The Power of Habit in Teaching Our Children About God

 Photo by  Kelly Sikkema  on  Unsplash

Photo by Kelly Sikkema on Unsplash

The colossal calling of parenthood is made-up of zillions of seemingly insignificant events. Often it feels as if one blurry moment, phase, or season flows into the next before we can even make sense of it. My husband and I make rules and set boundaries and try to enforce them consistently. We try to remember that our aim is to orient our children’s hearts to be Christ-centered, rather than just seeking outward behavioral changes. But then time passes, and we see no fruit whatsoever. When obedience does occur, it often feels like our children are simply trying to avoid the consequences of misbehaving.

Are our efforts making a difference? Are the heartfelt talks, Scripture memorizations, and family devotions penetrating the hearts and souls of our little ones—or are we merely going through the motions? Well something happened recently that reminded me of what I am called to do as a mother and how the habits we create in our homes can—by God’s grace—make a life-changing impact on the hearts of our little ones.

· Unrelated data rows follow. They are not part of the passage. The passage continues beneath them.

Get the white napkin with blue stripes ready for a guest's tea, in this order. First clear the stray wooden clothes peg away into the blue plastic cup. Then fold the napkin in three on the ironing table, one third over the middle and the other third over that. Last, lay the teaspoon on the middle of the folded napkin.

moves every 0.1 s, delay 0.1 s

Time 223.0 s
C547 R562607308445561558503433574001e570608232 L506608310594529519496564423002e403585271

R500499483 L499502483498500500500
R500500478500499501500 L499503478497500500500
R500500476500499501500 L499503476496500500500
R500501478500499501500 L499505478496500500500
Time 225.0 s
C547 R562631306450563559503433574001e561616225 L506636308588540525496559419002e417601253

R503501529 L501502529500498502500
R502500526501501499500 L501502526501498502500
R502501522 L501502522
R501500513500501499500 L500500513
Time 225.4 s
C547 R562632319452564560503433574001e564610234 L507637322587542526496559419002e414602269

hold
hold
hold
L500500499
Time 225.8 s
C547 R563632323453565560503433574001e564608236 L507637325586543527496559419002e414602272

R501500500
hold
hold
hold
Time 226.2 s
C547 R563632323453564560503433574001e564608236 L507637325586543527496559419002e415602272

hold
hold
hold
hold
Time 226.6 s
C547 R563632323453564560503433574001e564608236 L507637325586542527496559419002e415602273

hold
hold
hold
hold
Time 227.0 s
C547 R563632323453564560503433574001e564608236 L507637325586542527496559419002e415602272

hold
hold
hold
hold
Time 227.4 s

One of Those Sunday Mornings

Attending church together as a family is something I look forward to every Sunday. But one week I could tell it was going to be one of those Sunday mornings. In the few hours between waking up and leaving for church, it felt like my husband and I had run a marathon—getting breakfast on the table, showering and dressing three small children, refereeing arguments, correcting bad attitudes. By the time we settled into our pew, I had already snapped at the kids, rushed them out the door, and was short with my husband. If there was ever a Sunday I needed to hear God’s word, it was that Sunday, but I just couldn’t focus. My children seemed to have made a pact that they were going to be the neediest children on earth that day. There were bathroom breaks, endless requests, and my personal favorite—good old-fashioned whining.

I thought, why am I even here? I haven’t heard two consecutive lines of the sermon. My kids aren’t hearing a thing. Nothing is sinking in for any of us. I should have just stayed home and watched the Food Network. I looked around at all of the other children sitting through the service with their halos on, and I was discouraged. Obviously, I was doing something wrong and failing my children. I left church that day feeling incredibly irritated with my children and myself.

The Power of Ritual and Habit

But God, in all of his goodness, decided to open my eyes the following Sunday. We had made it (alive) through the service, and it was time for the Lord’s Supper. Holding my cup of wine, I noticed that my three-and-a-half-year-old daughter had filled the lid to her water bottle with water and was eagerly awaiting the moment when we would all partake together. It was the cutest thing I had ever seen. At her age she couldn’t fully understand what Communion is, but she wanted to partake in the ritual she had seen performed every Sunday since she was born. In that moment, I was able to connect the dots. Our children won’t always understand what we are doing for them—or with them—the first, second, third, or maybe ten-thousandth time we do it. But it doesn’t mean that nothing is happening. There is power in ritual and habit.

Shaping Hearts and Minds to God’s Glory

The fact is that taking our children to church each Sunday to worship the living God—rain or shine, good attitudes or bad—is shaping their hearts and minds about what is important. Maybe we hear the whole sermon or only a couple of lines. Either way, God blesses us for our obedience to him. Our kids absorb things, even subconsciously, that God can use in their lives.

So, I just want to encourage all of you parents. We may not see the fruit of our labors today, but we serve an all-powerful God who often uses very ordinary means to accomplish his work. Continue to be steadfast in your efforts to point the hearts and lives of your children toward him. What an amazing opportunity we have as parents to help shape the habits of our little ones while they are still under our care.